More and more diseases and infections are resistant to the current line-up of antibiotic regimens. However, scientists are excited that there could be new potential sources of future antibiotics found in dirt. A group of scientists at Northeastern University in Boston teamed up with a pharmaceutical company called, NovoBiotic Pharmaceuticals, and found potential sources of promising bacterial sources that could potentially fight many of today’s most drug-resistant bugs.
The drug was named teixobactin, and it was shown to treat laboratory mice with diseases such as staphylococcus and drug-resistant tuberculosis. The discovery is widely praised as a “game changer,” and the results of preliminary testing were published recently in the peer-reviewed journal, Nature. Soil is increasingly studied as potential sources of new antibiotics, with twenty-five so far discovered. While teixobactin has not been studied with human subjects, it shows promise to fight off some of modern medicine’s most stubborn germs.
Drug-resistant strains of bacteria have long been one of modern medicine’s biggest challenges, as Sir Alexander Fleming, who discovered penicillin warned in 1945. According to King’s College of London’s Dr. James Mason, the current lineup of antibiotics available for treating patients had “all but dried up.” Dr. Mason was enthusiastic about the potentially new sources of antibiotics that could be found in the natural environment.
One obstacle to the production of these potentially life-saving sources of antibiotics is the low profit-margin of developing and selling a short-term drug. Oftentimes, pharmaceutical companies would rather invest in drugs and treatments that are designed for chronic maladies such as a heart medication. These latter drugs and treatments are much more profitable for the pharmaceutical industry.
Univesity of Edinburgh’s Professor Mark Woolhouse, however, is excited about the developments of these soil bacteria sources of new antibiotics because they are claimed to be “just the tip of the iceberg.” According to the Center for Disease Control, or CDC, two million people a year are infected with drug-resistant infections, and 23,000 people succumb to these infections. The new drug is shown to break down walls of “bad” bacteria, but its efficacy is limited with such infections as E. Coli, for example.

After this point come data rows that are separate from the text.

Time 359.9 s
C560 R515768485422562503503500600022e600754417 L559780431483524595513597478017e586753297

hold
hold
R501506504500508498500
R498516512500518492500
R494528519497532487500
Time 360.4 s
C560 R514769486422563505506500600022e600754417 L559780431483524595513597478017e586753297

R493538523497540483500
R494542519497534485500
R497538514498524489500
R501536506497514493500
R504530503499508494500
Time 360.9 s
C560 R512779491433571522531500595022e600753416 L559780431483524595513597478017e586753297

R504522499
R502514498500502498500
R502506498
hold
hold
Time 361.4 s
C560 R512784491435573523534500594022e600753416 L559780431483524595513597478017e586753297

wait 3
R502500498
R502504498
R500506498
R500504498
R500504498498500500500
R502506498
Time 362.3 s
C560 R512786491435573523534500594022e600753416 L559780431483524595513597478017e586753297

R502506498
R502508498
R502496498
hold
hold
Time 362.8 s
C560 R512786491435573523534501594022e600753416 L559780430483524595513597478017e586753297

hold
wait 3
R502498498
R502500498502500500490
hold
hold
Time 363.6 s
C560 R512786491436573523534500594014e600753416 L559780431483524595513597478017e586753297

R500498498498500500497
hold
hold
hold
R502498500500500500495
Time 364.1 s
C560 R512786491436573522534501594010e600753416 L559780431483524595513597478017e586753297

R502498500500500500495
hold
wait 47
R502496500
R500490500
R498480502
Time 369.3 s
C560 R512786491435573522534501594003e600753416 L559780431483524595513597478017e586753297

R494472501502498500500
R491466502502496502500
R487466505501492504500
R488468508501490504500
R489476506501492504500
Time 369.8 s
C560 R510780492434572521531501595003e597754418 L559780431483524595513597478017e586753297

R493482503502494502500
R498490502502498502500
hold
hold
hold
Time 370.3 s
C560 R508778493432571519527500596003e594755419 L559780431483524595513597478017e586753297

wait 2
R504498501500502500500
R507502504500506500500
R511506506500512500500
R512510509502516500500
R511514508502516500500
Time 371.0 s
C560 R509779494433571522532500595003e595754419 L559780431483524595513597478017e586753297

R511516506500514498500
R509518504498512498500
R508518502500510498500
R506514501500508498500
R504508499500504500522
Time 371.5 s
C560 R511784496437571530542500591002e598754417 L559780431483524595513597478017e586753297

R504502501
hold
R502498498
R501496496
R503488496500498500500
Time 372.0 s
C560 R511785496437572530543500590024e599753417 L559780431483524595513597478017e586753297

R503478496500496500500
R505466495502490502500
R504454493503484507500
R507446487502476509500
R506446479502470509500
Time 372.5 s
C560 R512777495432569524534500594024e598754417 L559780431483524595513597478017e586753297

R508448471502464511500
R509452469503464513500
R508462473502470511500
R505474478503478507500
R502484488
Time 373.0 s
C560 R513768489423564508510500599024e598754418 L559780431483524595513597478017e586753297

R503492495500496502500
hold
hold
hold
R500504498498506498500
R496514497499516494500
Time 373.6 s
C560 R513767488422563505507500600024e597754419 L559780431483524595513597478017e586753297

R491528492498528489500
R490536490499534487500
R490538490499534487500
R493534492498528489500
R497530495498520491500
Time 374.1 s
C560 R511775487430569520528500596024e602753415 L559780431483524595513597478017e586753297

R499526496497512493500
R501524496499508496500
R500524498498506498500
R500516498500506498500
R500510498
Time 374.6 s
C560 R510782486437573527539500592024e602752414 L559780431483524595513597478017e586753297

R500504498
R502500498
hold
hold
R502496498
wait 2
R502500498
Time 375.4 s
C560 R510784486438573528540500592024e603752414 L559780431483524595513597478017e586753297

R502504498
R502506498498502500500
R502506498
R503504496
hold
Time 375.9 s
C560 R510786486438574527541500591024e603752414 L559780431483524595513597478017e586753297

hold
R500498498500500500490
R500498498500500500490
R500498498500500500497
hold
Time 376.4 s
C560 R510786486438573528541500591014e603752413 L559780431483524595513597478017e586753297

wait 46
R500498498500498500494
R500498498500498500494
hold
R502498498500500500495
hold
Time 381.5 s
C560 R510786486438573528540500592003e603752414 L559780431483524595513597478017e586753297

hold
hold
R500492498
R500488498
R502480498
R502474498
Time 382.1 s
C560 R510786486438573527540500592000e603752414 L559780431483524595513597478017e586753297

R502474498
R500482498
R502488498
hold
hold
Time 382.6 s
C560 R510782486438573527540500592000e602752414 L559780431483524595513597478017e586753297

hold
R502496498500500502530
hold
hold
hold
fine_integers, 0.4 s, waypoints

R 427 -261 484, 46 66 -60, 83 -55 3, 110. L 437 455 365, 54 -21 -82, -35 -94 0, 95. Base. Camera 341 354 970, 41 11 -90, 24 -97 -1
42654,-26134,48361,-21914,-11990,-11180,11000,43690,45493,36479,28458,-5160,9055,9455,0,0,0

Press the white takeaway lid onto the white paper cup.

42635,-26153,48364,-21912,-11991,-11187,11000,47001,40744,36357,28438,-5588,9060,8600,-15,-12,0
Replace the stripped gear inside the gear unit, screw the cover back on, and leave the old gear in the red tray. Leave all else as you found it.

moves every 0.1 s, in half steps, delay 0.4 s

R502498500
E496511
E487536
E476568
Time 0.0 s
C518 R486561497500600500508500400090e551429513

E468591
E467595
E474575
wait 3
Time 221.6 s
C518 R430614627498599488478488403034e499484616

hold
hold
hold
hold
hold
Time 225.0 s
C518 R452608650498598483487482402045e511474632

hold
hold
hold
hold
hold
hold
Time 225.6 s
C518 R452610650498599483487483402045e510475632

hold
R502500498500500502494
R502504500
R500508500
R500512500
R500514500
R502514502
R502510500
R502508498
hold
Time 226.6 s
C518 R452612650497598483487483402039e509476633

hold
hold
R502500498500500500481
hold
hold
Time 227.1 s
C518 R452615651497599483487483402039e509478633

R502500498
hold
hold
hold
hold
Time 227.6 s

Drug-resistance of antibiotics is nothing new. However, some drugs have been effective for thirty years. One drug called, vancomycin was developed in the 1950s, and was effective until the 1980s. The new discoveries are exciting for scientist and doctors as we enter into what some believe to be a “post-antibiotic world.” That scenario is daunting as scientist and doctors would have no treatments for infections, which makes routine medical procedures like surgery, chemotherapy and more “impossible.”
The search for more and more antibiotics continues, however, and scientists in the United States and Germany increasingly are looking for potential new sources of antibiotics in soil cultures. The so-called, “iChip” that scientists in these two countries are using in these two countries might provide “millions of bacterial samples that we have never been able to test before.” However, human research subjects are needed to test the efficacy of these new treatments, and the frantic search for more antibiotic sources continues.